Jonathan Martin of the New York Times asked Biden whether the other Democrats have been as honest as Sanders about the tax and cost implications of their plans. "So far not," he said. "So far not. They may. They may." He added, "I oppose the Republican Party trying to get rid of Obamacare . . . and I oppose Democrats who are" trying to do the same.

Asked specifically whether Harris has been clear on her position about eliminating private insurance under a Medicare-for-all plan, Biden grinned. "I'll let you guys make that judgment," he said.

Just how deep are Biden's differences with the others on the issue of health care? Is this a policy difference or does this go to the kind of campaign Democrats should run to maximize their chances of defeating President Trump in 2020?

Biden was asked directly whether Democrats can win a general election in 2020 if their nominee is advocating Medicare-for-all. He was clearly uncomfortable. He hesitated.
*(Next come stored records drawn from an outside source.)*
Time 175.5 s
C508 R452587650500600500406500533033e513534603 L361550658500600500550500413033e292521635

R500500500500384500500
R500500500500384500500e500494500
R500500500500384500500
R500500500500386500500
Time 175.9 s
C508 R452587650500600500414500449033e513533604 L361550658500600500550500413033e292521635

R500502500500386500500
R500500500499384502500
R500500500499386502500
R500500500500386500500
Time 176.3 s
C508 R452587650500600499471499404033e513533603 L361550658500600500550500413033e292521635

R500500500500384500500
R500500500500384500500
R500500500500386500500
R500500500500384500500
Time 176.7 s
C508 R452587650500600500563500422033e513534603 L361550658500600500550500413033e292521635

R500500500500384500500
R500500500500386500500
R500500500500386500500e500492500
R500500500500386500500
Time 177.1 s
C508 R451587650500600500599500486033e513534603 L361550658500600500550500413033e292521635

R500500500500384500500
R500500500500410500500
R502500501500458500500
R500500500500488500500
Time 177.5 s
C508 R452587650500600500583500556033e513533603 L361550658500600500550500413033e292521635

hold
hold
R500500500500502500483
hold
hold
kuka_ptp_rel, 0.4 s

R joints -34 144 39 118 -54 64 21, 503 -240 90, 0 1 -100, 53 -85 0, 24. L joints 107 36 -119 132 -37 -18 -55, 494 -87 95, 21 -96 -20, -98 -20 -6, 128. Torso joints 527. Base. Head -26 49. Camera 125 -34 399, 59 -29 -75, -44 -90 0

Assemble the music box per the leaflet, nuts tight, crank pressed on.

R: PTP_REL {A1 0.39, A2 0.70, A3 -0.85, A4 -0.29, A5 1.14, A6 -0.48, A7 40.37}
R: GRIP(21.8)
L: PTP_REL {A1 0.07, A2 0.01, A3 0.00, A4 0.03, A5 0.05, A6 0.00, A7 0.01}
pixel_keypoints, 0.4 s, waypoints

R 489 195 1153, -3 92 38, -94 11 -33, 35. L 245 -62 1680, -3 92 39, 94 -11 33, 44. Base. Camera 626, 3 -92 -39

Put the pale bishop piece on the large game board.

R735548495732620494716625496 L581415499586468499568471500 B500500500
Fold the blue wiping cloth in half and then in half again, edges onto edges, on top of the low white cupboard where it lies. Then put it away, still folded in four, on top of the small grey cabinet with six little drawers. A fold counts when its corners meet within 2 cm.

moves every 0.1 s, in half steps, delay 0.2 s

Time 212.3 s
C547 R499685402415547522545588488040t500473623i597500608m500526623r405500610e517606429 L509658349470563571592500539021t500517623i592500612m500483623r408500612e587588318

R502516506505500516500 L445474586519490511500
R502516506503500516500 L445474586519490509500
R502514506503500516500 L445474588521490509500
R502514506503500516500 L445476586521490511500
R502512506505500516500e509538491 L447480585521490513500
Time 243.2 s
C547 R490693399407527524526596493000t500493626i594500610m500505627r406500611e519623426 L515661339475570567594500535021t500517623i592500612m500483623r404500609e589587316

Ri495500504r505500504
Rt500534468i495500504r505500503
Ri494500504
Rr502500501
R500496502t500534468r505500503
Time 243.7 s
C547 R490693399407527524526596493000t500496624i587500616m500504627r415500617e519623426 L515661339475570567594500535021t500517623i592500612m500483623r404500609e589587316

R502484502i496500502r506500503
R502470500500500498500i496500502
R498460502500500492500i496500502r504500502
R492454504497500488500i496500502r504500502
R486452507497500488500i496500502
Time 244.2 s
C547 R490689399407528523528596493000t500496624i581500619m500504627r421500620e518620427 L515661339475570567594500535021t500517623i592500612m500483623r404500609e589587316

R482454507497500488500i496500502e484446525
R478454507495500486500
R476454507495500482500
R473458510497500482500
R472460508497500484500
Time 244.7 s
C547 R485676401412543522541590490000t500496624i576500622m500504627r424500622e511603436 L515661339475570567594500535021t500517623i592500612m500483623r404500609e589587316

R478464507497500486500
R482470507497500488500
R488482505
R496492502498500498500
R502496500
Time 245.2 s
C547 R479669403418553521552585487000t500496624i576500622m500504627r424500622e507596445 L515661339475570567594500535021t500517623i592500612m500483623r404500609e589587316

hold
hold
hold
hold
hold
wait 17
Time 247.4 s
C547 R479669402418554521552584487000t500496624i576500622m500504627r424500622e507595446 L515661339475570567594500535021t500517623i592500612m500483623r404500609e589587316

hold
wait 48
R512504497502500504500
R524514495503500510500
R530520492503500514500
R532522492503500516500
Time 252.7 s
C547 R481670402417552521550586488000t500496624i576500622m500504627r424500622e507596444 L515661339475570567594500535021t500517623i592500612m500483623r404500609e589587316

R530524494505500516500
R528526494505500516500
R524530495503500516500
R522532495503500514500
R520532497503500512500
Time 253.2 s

He took a stab at answering, saying "well, look, I'm not going to," before pivoting back to safety by talking about the merits of keeping the current system and building on it.

He avoided a direct answer, but the question likely will come back to him as the campaign goes forward.

Biden also pushed back at Democrats who have criticized him for suggesting that, as president, he would try to work with Republicans and would seek compromises. That, in fact, was what prompted his reference to being skewered by what he called the "New Democratic Party." He knows he's been called naive for suggesting that the kind of legislating he did in the past could work in today's charged political climate.

In Dover, he pointed to the Constitution and indicated that he believes a president must respect the authority of the legislative branch and therefore work with lawmakers to enact legislation, rather than operating independently.

"We have a Constitution that says we have a separation of powers," he said. "I love my candidates I'm running with who would say to me, 'Trump is abusing the executive authority by using executive orders for things he has no right to do,' and then say, 'By the way, if I'm elected I'm going to issue an executive order to make sure the following things happen.' "

He did not mention Harris by name, but she has said if Congress does not move on gun legislation during her first 100 days in office, she would take action by executive order to do so. What Biden didn't note was the degree to which the man with whom he served under, President Barack Obama, turned to executive orders during his final years in office when he found his path blocked by the Republican-controlled Congress.

Biden can't afford another wobbly debate performance. He will defend his own positions in Detroit, but the question is how effectively he will challenge the ideas of others. If his views are as deeply felt as he suggests; if he believes in smaller steps on health care as the smartest course politically and in terms of policy; if he believes his rivals are the ones who are naive about how to make the system work, will he advocate that forcefully or tentatively?

In other words, will Biden be as strong an advocate for his positions as his leading rivals are for theirs?